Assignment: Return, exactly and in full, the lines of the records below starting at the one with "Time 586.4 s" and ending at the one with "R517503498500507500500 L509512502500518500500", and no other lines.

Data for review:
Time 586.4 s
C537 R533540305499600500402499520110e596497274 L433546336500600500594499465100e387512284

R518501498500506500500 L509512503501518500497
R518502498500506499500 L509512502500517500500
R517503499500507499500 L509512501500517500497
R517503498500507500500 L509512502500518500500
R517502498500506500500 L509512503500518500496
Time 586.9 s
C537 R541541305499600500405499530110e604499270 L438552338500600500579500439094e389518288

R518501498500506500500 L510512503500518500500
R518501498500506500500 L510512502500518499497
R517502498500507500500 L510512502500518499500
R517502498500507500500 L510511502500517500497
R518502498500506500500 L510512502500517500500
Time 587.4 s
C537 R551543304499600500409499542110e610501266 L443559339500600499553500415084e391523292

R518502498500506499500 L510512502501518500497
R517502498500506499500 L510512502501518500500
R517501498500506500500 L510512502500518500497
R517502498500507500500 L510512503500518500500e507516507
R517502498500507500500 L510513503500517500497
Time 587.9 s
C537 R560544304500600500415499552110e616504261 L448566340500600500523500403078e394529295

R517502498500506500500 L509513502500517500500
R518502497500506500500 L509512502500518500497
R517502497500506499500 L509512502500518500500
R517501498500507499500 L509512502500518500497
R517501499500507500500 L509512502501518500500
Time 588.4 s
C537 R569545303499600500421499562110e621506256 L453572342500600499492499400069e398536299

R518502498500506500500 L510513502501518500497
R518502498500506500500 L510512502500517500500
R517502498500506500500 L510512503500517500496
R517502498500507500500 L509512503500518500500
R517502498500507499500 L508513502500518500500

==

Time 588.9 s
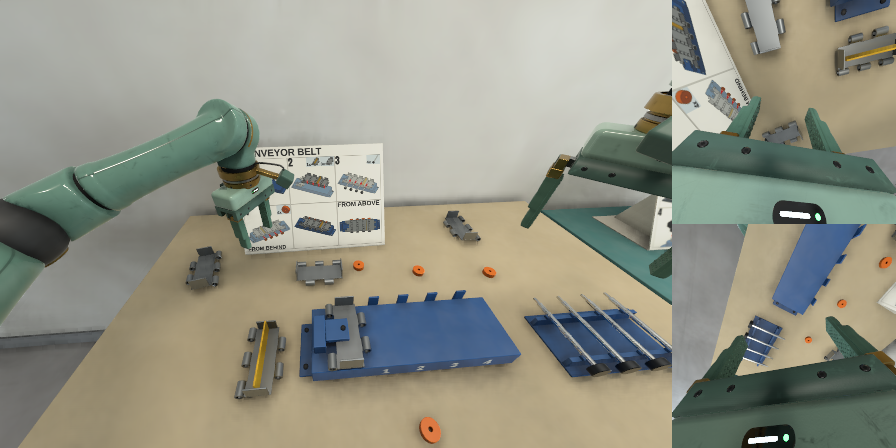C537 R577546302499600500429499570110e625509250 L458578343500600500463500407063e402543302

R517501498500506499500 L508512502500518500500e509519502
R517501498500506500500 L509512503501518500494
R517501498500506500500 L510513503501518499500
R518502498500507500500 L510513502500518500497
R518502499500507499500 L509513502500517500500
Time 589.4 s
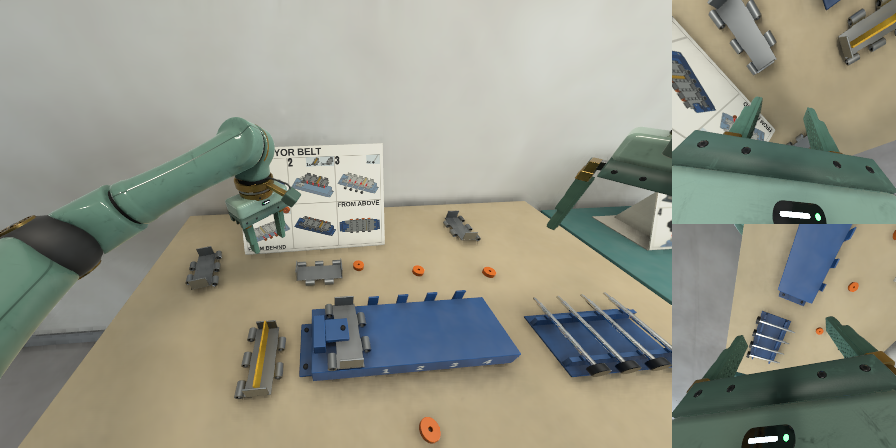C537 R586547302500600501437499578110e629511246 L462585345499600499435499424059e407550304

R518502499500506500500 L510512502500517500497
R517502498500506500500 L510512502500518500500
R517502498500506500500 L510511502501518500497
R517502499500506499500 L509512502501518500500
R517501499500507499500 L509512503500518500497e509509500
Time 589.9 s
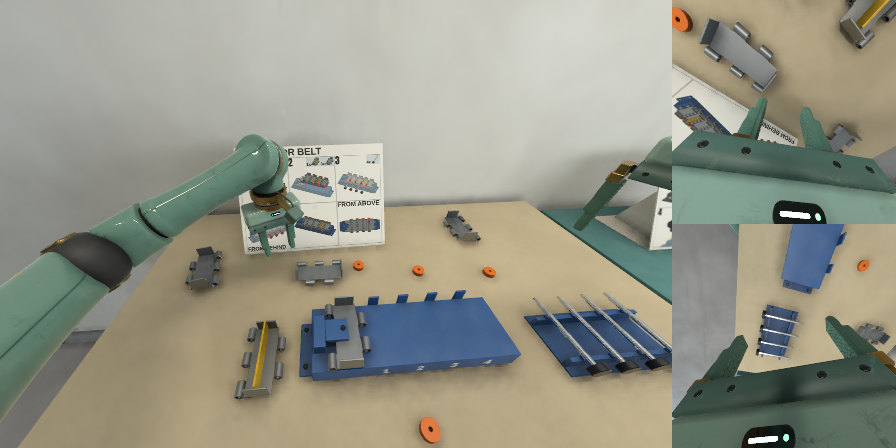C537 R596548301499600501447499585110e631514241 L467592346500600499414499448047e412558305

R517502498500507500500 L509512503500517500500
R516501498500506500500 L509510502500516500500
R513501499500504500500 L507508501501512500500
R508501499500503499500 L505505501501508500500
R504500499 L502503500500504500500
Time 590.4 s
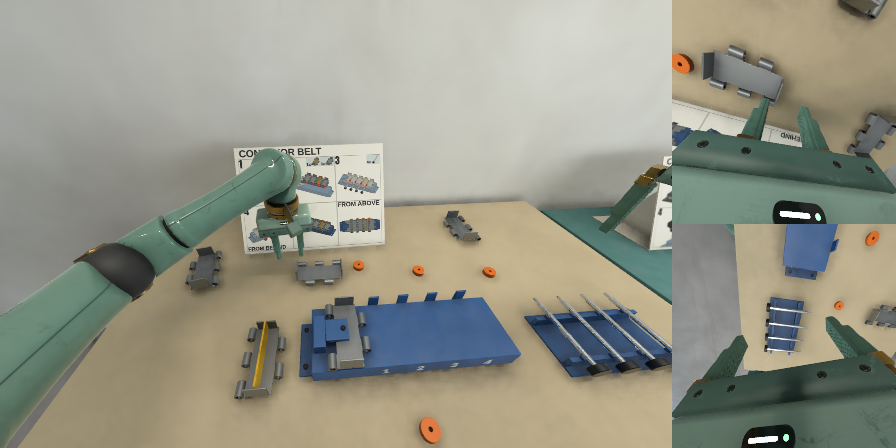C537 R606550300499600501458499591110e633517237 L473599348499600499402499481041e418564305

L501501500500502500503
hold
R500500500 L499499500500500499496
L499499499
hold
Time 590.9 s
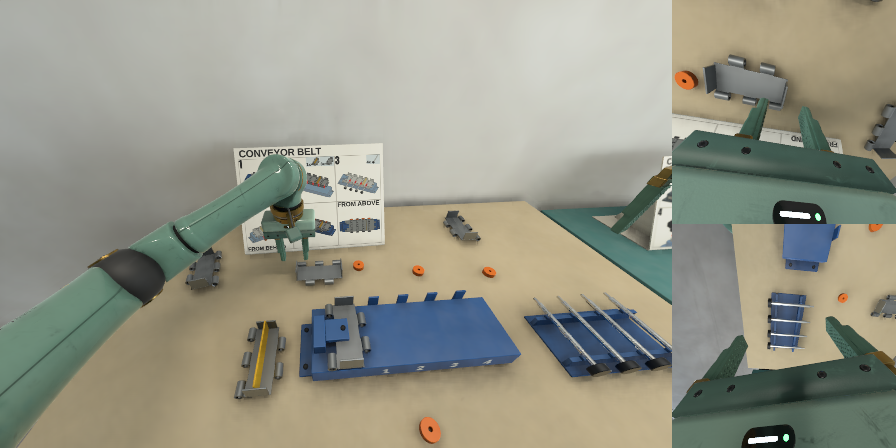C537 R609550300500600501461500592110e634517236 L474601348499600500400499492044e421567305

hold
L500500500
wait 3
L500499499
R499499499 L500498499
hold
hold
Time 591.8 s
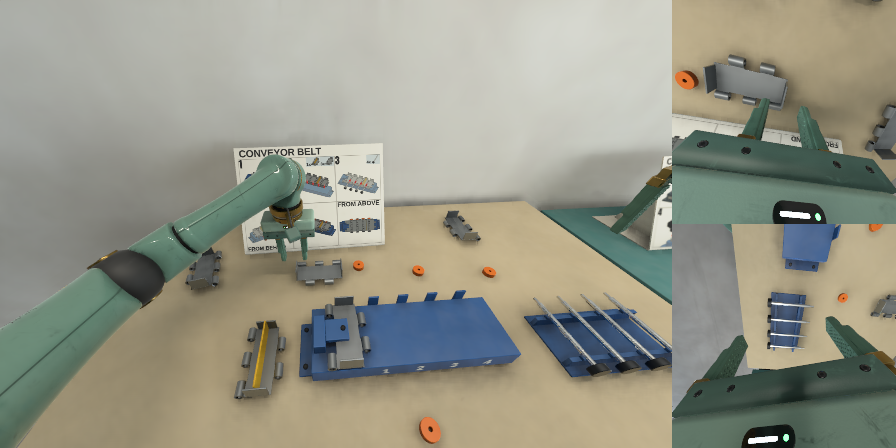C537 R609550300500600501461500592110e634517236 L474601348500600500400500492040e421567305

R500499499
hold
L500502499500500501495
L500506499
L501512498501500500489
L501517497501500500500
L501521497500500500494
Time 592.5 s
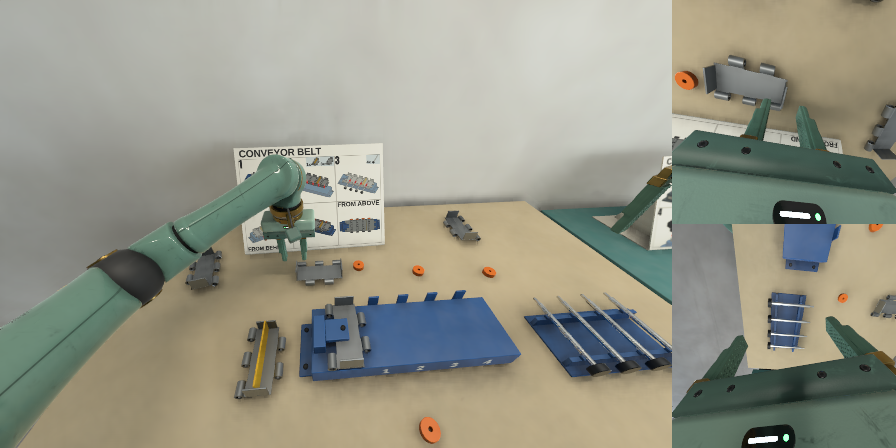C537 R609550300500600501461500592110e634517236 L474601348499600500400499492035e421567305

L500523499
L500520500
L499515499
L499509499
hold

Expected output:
Time 586.4 s
C537 R533540305499600500402499520110e596497274 L433546336500600500594499465100e387512284

R518501498500506500500 L509512503501518500497
R518502498500506499500 L509512502500517500500
R517503499500507499500 L509512501500517500497
R517503498500507500500 L509512502500518500500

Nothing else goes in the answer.